Write a shell script run_blat.sh that automates the above process
Write a bash shell script that automates all of the above steps. For full credit, the script should:
- Accept command line arguments: (requires parsing command line arguments)
- argument1 the name of the 2bit file (genome sequence)
- arguments2, 3, etc give names of fasta query files to align
- Checks that the genome and query files exist and are readable before starting (requires if statement, file testing operators)
- Runs each of the above commands in for each query file (requires a looping construct)

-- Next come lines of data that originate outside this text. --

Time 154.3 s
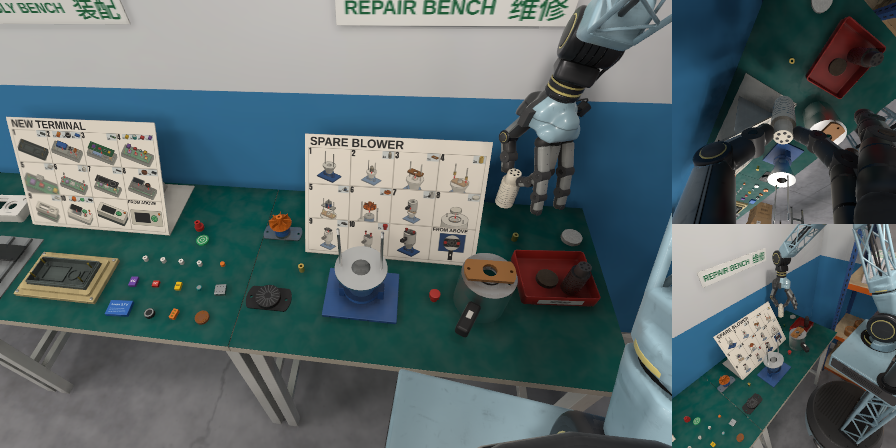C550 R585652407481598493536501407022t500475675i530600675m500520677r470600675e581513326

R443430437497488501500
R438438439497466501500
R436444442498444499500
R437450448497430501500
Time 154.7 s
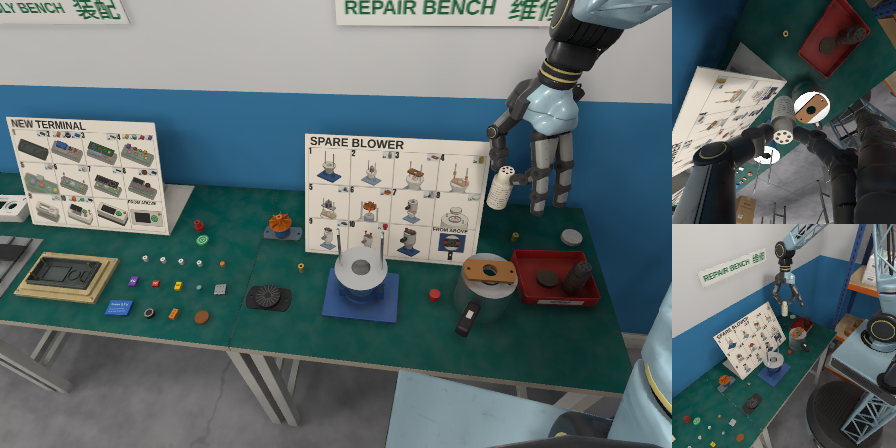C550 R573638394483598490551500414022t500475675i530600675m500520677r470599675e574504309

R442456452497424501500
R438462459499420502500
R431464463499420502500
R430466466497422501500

- Names each output PSL files after the input file (requires string operations)
- For example, if a query file is named Oryza_sativa_Japonica_Group.mRNA.EST.fasta, then the PSL output file should be named Oryza_sativa_Japonica_Group.mRNA.EST.psl
- Runs blat only if the output file does not exist; notifies the user if the file exists and then continues to the next file
You can assume that the user has already installed blat, tabix, and the other programs in his or her PATH.
Turn in your work
- To turn in the processed EST alignment files, put them in a Web-accessible directory on your VM and email the address to Dr. Loraine. For full credit, include each sorted, indexed PSL output file and the corresponding tabix (.tbi) index file.
- To turn in your shell program, put it a Web-accessible directory on your VM and email the URL to Dr. Loraine, who will then download it on her VM or on another server for testing.
- To turn in your IGB image, place it in a different Web-accessible directory on your VM and post the URL to the class Yahoo group.